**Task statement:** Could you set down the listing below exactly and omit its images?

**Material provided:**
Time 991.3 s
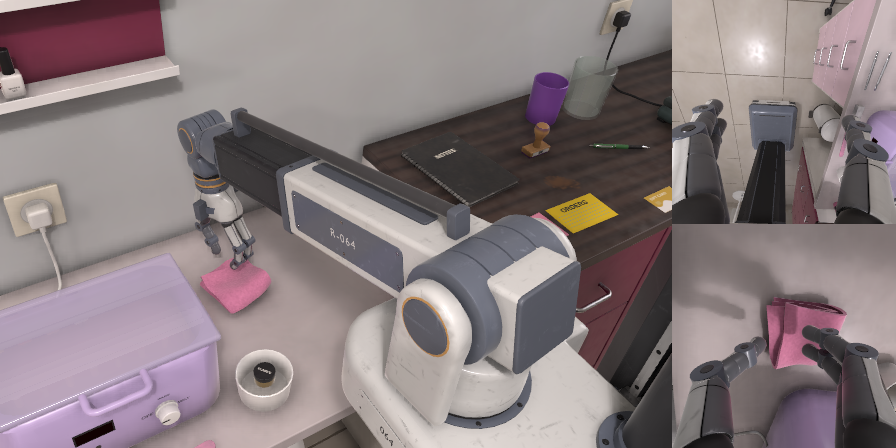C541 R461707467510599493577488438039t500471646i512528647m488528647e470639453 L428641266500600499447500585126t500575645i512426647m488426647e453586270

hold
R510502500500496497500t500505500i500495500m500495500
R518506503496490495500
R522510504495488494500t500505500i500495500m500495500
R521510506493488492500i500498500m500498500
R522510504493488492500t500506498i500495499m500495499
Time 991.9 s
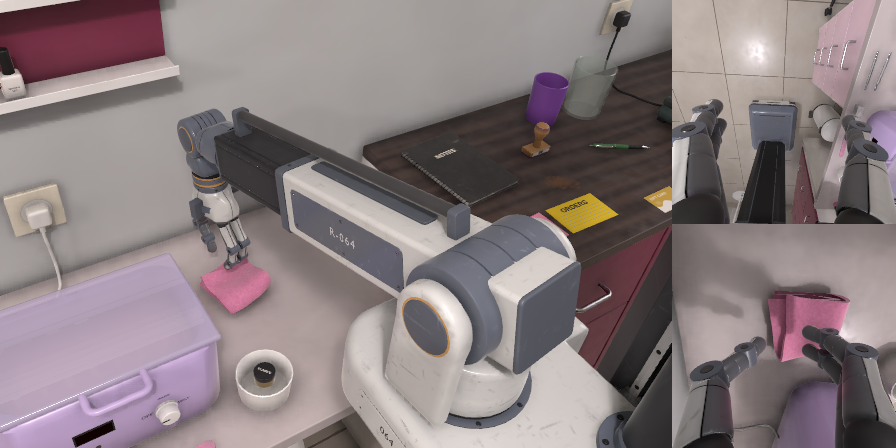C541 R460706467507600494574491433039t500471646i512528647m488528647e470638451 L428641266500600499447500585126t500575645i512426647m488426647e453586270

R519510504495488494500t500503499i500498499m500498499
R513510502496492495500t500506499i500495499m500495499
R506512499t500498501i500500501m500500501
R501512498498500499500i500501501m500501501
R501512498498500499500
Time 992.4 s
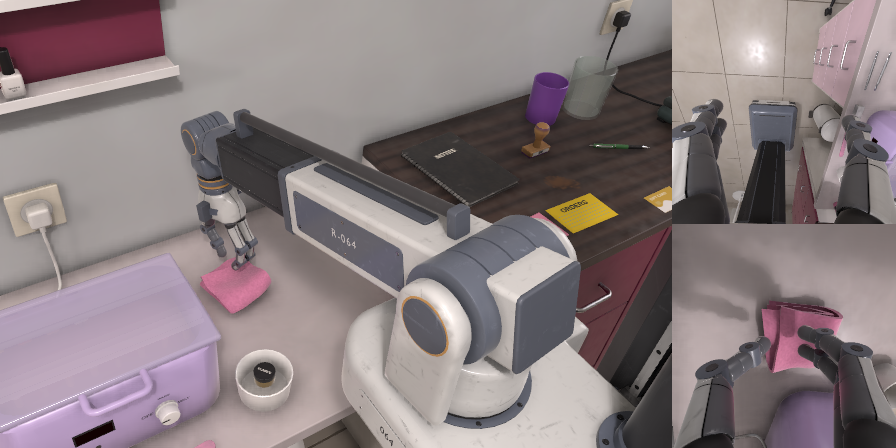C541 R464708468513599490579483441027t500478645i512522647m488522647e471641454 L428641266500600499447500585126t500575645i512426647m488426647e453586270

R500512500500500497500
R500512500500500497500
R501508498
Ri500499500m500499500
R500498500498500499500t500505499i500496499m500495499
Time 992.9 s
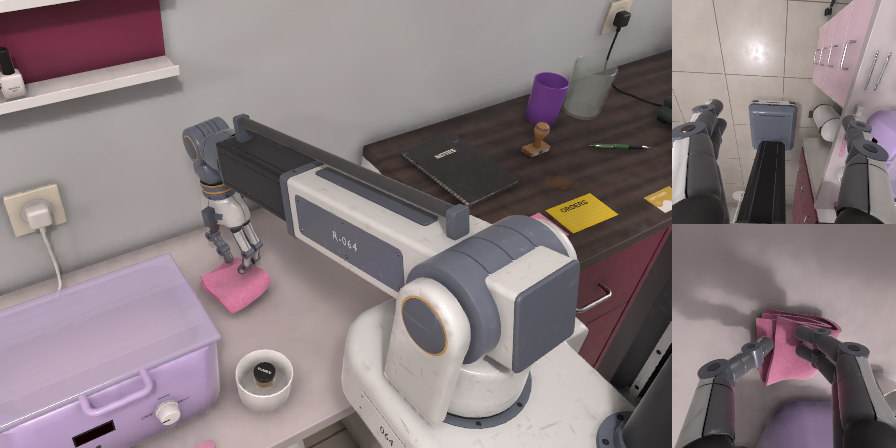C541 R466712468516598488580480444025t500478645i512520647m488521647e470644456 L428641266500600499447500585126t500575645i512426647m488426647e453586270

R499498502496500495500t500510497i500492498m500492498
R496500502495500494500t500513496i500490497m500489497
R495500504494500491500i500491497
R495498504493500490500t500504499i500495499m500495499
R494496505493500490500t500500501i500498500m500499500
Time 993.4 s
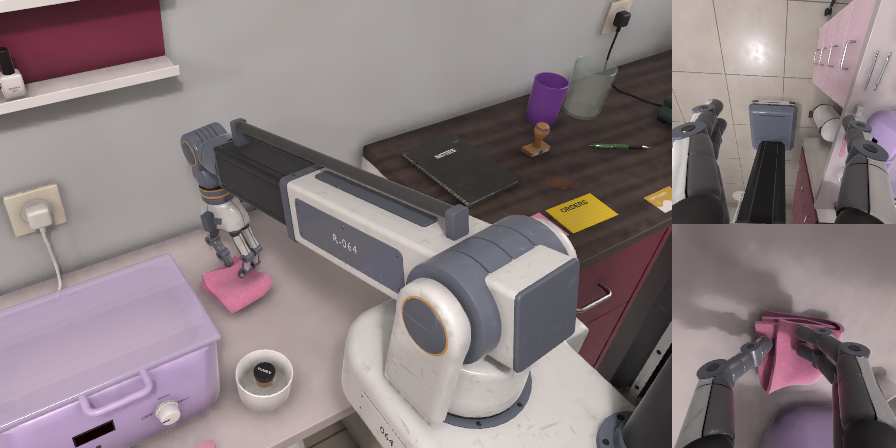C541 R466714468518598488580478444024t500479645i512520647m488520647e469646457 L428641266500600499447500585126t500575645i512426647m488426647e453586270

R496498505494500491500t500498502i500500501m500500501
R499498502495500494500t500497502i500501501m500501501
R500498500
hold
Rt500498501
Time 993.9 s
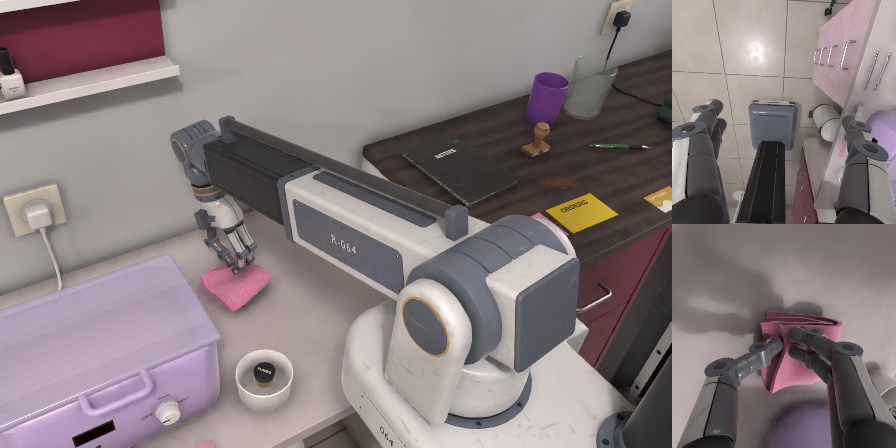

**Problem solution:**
Time 991.3 s
C541 R461707467510599493577488438039t500471646i512528647m488528647e470639453 L428641266500600499447500585126t500575645i512426647m488426647e453586270

hold
R510502500500496497500t500505500i500495500m500495500
R518506503496490495500
R522510504495488494500t500505500i500495500m500495500
R521510506493488492500i500498500m500498500
R522510504493488492500t500506498i500495499m500495499
Time 991.9 s
C541 R460706467507600494574491433039t500471646i512528647m488528647e470638451 L428641266500600499447500585126t500575645i512426647m488426647e453586270

R519510504495488494500t500503499i500498499m500498499
R513510502496492495500t500506499i500495499m500495499
R506512499t500498501i500500501m500500501
R501512498498500499500i500501501m500501501
R501512498498500499500
Time 992.4 s
C541 R464708468513599490579483441027t500478645i512522647m488522647e471641454 L428641266500600499447500585126t500575645i512426647m488426647e453586270

R500512500500500497500
R500512500500500497500
R501508498
Ri500499500m500499500
R500498500498500499500t500505499i500496499m500495499
Time 992.9 s
C541 R466712468516598488580480444025t500478645i512520647m488521647e470644456 L428641266500600499447500585126t500575645i512426647m488426647e453586270

R499498502496500495500t500510497i500492498m500492498
R496500502495500494500t500513496i500490497m500489497
R495500504494500491500i500491497
R495498504493500490500t500504499i500495499m500495499
R494496505493500490500t500500501i500498500m500499500
Time 993.4 s
C541 R466714468518598488580478444024t500479645i512520647m488520647e469646457 L428641266500600499447500585126t500575645i512426647m488426647e453586270

R496498505494500491500t500498502i500500501m500500501
R499498502495500494500t500497502i500501501m500501501
R500498500
hold
Rt500498501
Time 993.9 s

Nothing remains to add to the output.